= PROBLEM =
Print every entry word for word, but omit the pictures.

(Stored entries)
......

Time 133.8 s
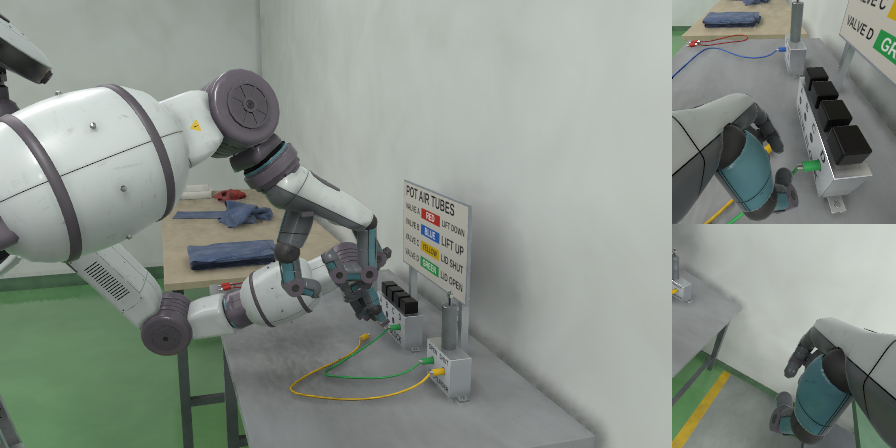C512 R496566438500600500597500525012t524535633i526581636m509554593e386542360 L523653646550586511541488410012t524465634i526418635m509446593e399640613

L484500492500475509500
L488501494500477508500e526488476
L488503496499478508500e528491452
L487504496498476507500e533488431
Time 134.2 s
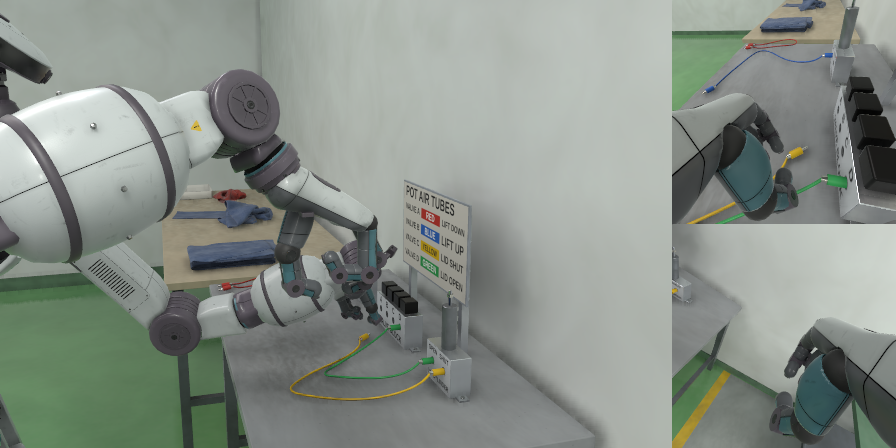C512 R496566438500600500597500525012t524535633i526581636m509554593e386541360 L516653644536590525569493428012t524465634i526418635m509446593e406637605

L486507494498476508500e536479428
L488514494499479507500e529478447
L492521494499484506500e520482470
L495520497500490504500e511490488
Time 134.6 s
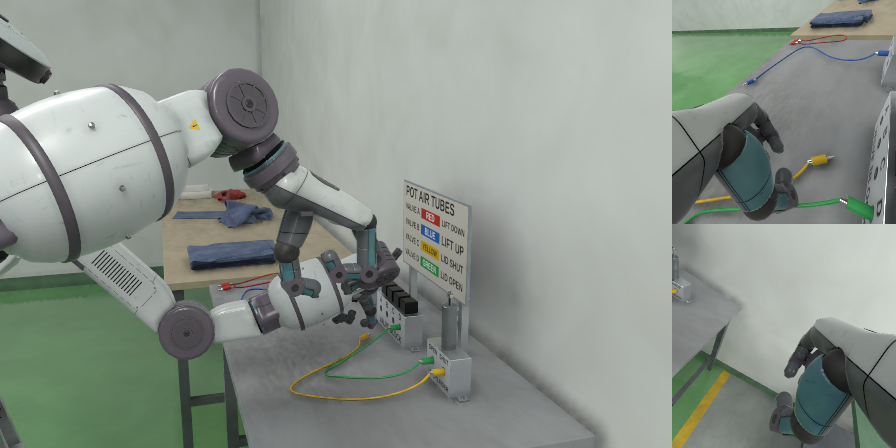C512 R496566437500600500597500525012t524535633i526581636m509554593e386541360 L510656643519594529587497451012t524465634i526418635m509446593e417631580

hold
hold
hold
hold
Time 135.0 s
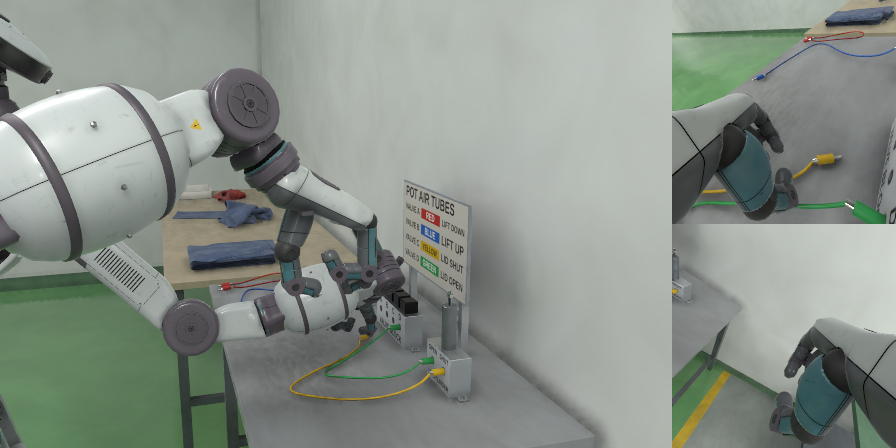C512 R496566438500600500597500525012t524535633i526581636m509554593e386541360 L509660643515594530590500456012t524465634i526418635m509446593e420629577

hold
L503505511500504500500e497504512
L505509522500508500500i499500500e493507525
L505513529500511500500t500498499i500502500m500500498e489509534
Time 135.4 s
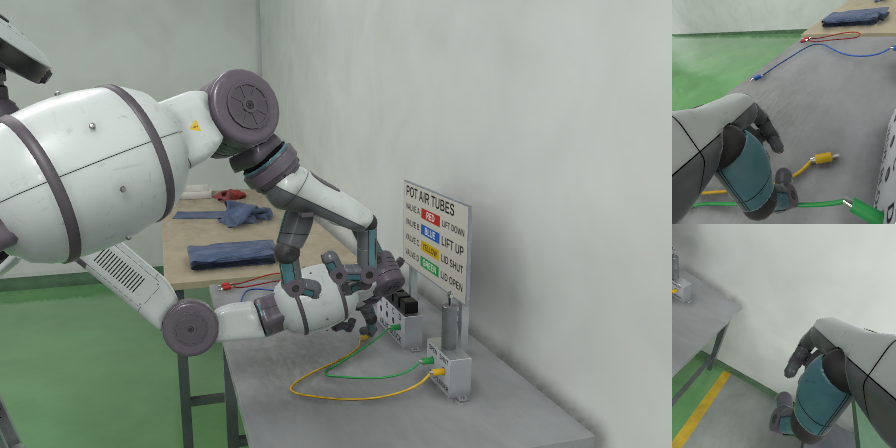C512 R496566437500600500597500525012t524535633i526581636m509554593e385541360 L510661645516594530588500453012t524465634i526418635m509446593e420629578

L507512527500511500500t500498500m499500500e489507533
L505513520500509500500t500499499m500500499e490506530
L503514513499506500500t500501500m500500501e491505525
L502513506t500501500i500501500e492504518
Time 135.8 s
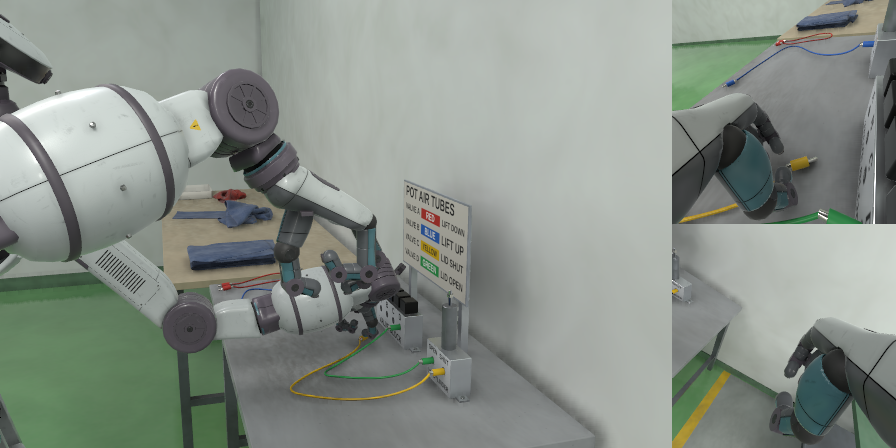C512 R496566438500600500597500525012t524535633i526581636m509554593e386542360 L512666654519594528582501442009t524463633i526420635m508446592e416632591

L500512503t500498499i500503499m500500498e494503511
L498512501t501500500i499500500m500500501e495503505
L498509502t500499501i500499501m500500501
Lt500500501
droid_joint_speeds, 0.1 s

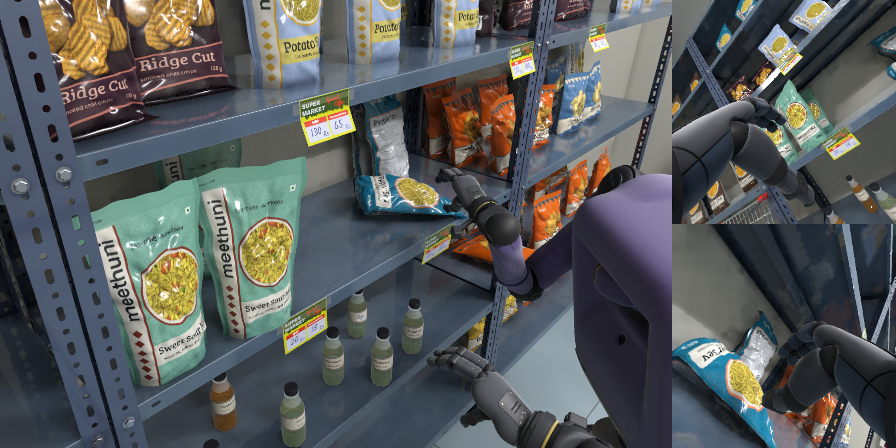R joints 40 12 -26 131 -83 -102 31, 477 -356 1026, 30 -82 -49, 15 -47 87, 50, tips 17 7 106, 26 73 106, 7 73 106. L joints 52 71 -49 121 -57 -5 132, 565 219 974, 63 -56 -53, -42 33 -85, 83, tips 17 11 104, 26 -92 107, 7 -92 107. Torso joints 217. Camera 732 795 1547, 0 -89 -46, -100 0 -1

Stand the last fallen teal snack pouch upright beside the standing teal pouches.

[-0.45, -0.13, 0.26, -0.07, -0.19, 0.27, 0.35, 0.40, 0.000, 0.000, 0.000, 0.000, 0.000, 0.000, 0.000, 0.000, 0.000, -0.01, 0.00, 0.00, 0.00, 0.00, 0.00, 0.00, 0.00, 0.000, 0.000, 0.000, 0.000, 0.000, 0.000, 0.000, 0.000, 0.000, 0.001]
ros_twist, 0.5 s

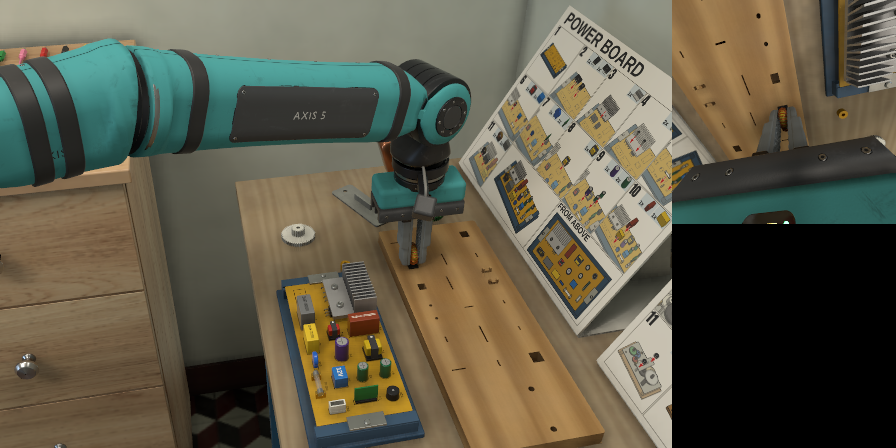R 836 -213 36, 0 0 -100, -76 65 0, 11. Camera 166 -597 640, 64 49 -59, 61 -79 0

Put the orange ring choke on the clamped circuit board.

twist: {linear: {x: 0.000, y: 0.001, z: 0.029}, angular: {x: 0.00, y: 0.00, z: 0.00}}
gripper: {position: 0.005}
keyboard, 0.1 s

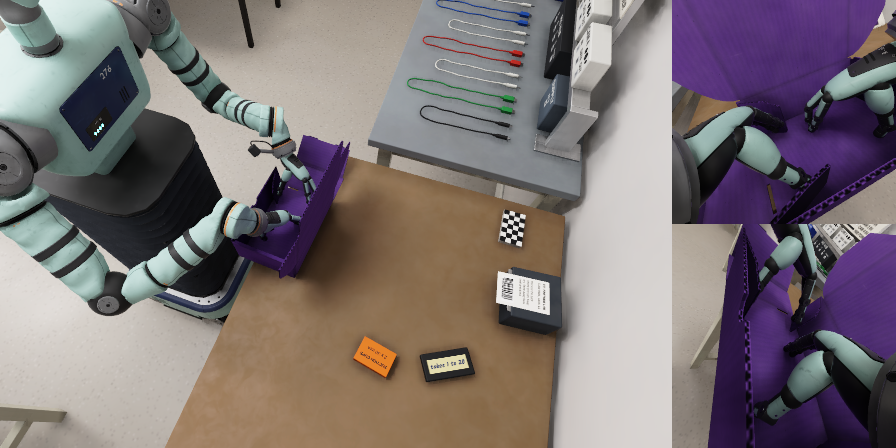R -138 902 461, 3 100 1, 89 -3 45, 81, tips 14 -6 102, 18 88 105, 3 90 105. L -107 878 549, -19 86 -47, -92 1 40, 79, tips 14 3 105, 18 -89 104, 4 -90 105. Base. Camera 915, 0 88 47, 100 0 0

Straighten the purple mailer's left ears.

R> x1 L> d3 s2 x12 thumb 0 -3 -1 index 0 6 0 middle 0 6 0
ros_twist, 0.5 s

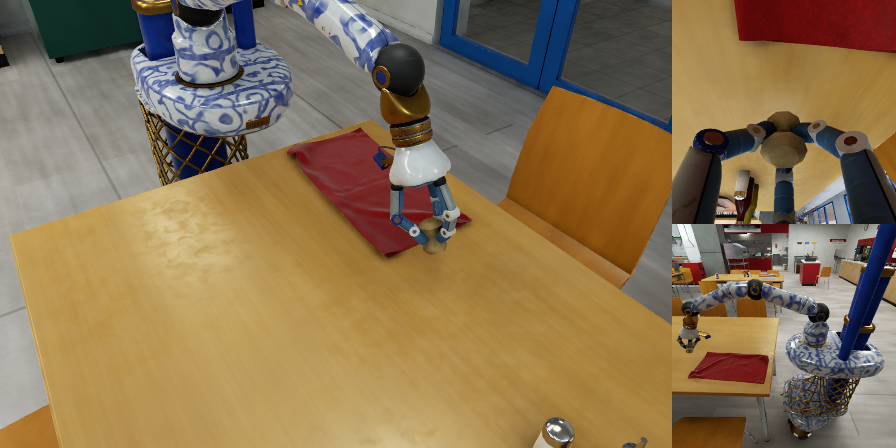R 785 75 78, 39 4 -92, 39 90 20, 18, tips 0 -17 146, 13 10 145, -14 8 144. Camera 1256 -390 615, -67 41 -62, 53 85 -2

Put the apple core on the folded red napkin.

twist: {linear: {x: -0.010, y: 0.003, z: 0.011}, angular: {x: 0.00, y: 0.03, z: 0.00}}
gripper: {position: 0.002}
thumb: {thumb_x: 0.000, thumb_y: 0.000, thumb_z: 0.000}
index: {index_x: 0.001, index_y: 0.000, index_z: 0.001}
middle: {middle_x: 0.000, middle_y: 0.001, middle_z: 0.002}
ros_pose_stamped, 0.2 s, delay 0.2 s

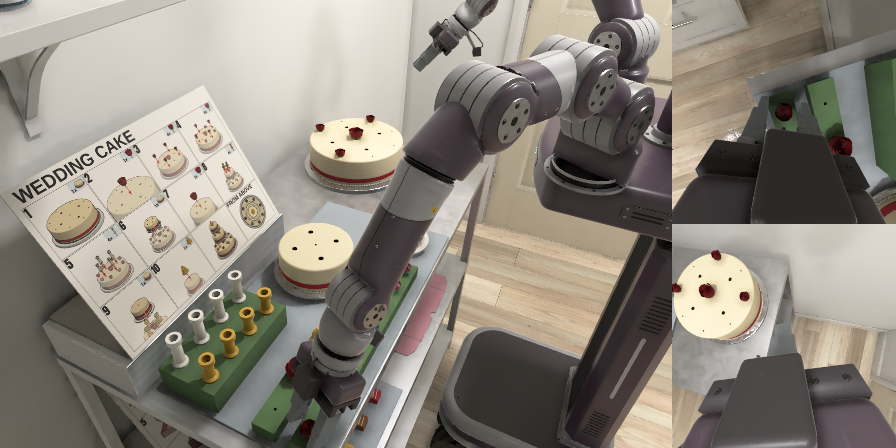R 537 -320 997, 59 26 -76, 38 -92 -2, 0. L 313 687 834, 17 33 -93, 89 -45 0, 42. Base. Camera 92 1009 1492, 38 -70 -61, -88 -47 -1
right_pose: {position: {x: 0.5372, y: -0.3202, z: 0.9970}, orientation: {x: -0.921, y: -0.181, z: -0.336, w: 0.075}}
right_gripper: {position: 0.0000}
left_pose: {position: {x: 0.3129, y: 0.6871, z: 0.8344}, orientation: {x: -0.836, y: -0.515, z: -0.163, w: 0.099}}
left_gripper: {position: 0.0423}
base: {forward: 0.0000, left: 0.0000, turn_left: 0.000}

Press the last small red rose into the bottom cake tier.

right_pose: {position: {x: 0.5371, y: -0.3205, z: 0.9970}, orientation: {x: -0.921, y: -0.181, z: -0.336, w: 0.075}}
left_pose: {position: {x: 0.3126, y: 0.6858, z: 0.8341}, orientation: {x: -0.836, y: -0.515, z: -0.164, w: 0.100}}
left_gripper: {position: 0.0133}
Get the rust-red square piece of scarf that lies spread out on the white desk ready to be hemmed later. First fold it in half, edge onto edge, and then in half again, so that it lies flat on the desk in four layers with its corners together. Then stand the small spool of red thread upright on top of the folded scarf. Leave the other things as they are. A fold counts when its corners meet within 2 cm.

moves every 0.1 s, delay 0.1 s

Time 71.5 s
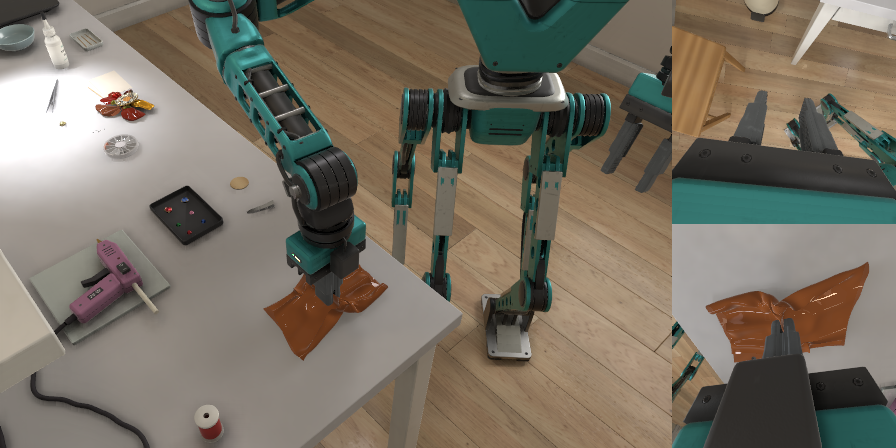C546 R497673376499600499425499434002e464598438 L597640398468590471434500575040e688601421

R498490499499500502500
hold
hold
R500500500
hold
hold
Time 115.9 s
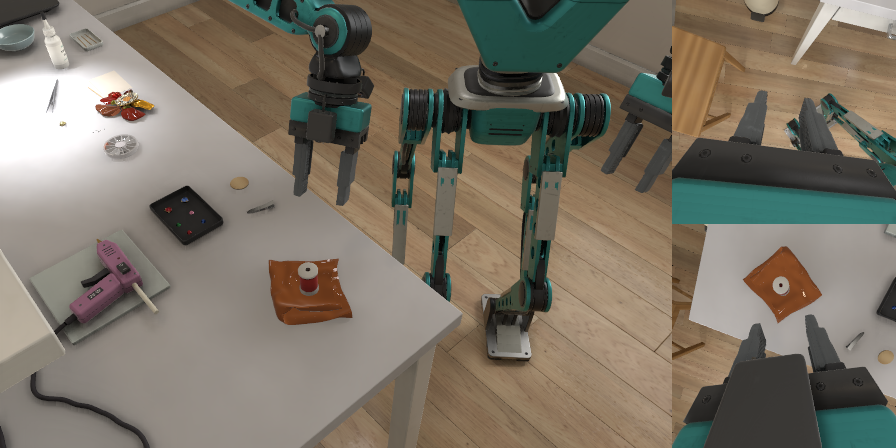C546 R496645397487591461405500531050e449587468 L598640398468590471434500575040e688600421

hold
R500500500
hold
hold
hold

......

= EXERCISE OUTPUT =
Time 133.8 s
C512 R496566438500600500597500525012t524535633i526581636m509554593e386542360 L523653646550586511541488410012t524465634i526418635m509446593e399640613

L484500492500475509500
L488501494500477508500e526488476
L488503496499478508500e528491452
L487504496498476507500e533488431
Time 134.2 s
C512 R496566438500600500597500525012t524535633i526581636m509554593e386541360 L516653644536590525569493428012t524465634i526418635m509446593e406637605

L486507494498476508500e536479428
L488514494499479507500e529478447
L492521494499484506500e520482470
L495520497500490504500e511490488
Time 134.6 s
C512 R496566437500600500597500525012t524535633i526581636m509554593e386541360 L510656643519594529587497451012t524465634i526418635m509446593e417631580

hold
hold
hold
hold
Time 135.0 s
C512 R496566438500600500597500525012t524535633i526581636m509554593e386541360 L509660643515594530590500456012t524465634i526418635m509446593e420629577

hold
L503505511500504500500e497504512
L505509522500508500500i499500500e493507525
L505513529500511500500t500498499i500502500m500500498e489509534
Time 135.4 s
C512 R496566437500600500597500525012t524535633i526581636m509554593e385541360 L510661645516594530588500453012t524465634i526418635m509446593e420629578

L507512527500511500500t500498500m499500500e489507533
L505513520500509500500t500499499m500500499e490506530
L503514513499506500500t500501500m500500501e491505525
L502513506t500501500i500501500e492504518
Time 135.8 s
C512 R496566438500600500597500525012t524535633i526581636m509554593e386542360 L512666654519594528582501442009t524463633i526420635m508446592e416632591

L500512503t500498499i500503499m500500498e494503511
L498512501t501500500i499500500m500500501e495503505
L498509502t500499501i500499501m500500501
Lt500500501
droid_joint_speeds, 0.1 s

R joints 40 12 -26 131 -83 -102 31, 477 -356 1026, 30 -82 -49, 15 -47 87, 50, tips 17 7 106, 26 73 106, 7 73 106. L joints 52 71 -49 121 -57 -5 132, 565 219 974, 63 -56 -53, -42 33 -85, 83, tips 17 11 104, 26 -92 107, 7 -92 107. Torso joints 217. Camera 732 795 1547, 0 -89 -46, -100 0 -1

Stand the last fallen teal snack pouch upright beside the standing teal pouches.

[-0.45, -0.13, 0.26, -0.07, -0.19, 0.27, 0.35, 0.40, 0.000, 0.000, 0.000, 0.000, 0.000, 0.000, 0.000, 0.000, 0.000, -0.01, 0.00, 0.00, 0.00, 0.00, 0.00, 0.00, 0.00, 0.000, 0.000, 0.000, 0.000, 0.000, 0.000, 0.000, 0.000, 0.000, 0.001]
ros_twist, 0.5 s

R 836 -213 36, 0 0 -100, -76 65 0, 11. Camera 166 -597 640, 64 49 -59, 61 -79 0

Put the orange ring choke on the clamped circuit board.

twist: {linear: {x: 0.000, y: 0.001, z: 0.029}, angular: {x: 0.00, y: 0.00, z: 0.00}}
gripper: {position: 0.005}
keyboard, 0.1 s

R -138 902 461, 3 100 1, 89 -3 45, 81, tips 14 -6 102, 18 88 105, 3 90 105. L -107 878 549, -19 86 -47, -92 1 40, 79, tips 14 3 105, 18 -89 104, 4 -90 105. Base. Camera 915, 0 88 47, 100 0 0

Straighten the purple mailer's left ears.

R> x1 L> d3 s2 x12 thumb 0 -3 -1 index 0 6 0 middle 0 6 0
ros_twist, 0.5 s

R 785 75 78, 39 4 -92, 39 90 20, 18, tips 0 -17 146, 13 10 145, -14 8 144. Camera 1256 -390 615, -67 41 -62, 53 85 -2

Put the apple core on the folded red napkin.

twist: {linear: {x: -0.010, y: 0.003, z: 0.011}, angular: {x: 0.00, y: 0.03, z: 0.00}}
gripper: {position: 0.002}
thumb: {thumb_x: 0.000, thumb_y: 0.000, thumb_z: 0.000}
index: {index_x: 0.001, index_y: 0.000, index_z: 0.001}
middle: {middle_x: 0.000, middle_y: 0.001, middle_z: 0.002}
ros_pose_stamped, 0.2 s, delay 0.2 s

R 537 -320 997, 59 26 -76, 38 -92 -2, 0. L 313 687 834, 17 33 -93, 89 -45 0, 42. Base. Camera 92 1009 1492, 38 -70 -61, -88 -47 -1
right_pose: {position: {x: 0.5372, y: -0.3202, z: 0.9970}, orientation: {x: -0.921, y: -0.181, z: -0.336, w: 0.075}}
right_gripper: {position: 0.0000}
left_pose: {position: {x: 0.3129, y: 0.6871, z: 0.8344}, orientation: {x: -0.836, y: -0.515, z: -0.163, w: 0.099}}
left_gripper: {position: 0.0423}
base: {forward: 0.0000, left: 0.0000, turn_left: 0.000}

Press the last small red rose into the bottom cake tier.

right_pose: {position: {x: 0.5371, y: -0.3205, z: 0.9970}, orientation: {x: -0.921, y: -0.181, z: -0.336, w: 0.075}}
left_pose: {position: {x: 0.3126, y: 0.6858, z: 0.8341}, orientation: {x: -0.836, y: -0.515, z: -0.164, w: 0.100}}
left_gripper: {position: 0.0133}
Get the rust-red square piece of scarf that lies spread out on the white desk ready to be hemmed later. First fold it in half, edge onto edge, and then in half again, so that it lies flat on the desk in four layers with its corners together. Then stand the small spool of red thread upright on top of the folded scarf. Leave the other things as they are. A fold counts when its corners meet within 2 cm.

moves every 0.1 s, delay 0.1 s

Time 71.5 s
C546 R497673376499600499425499434002e464598438 L597640398468590471434500575040e688601421

R498490499499500502500
hold
hold
R500500500
hold
hold
Time 115.9 s
C546 R496645397487591461405500531050e449587468 L598640398468590471434500575040e688600421

hold
R500500500
hold
hold
hold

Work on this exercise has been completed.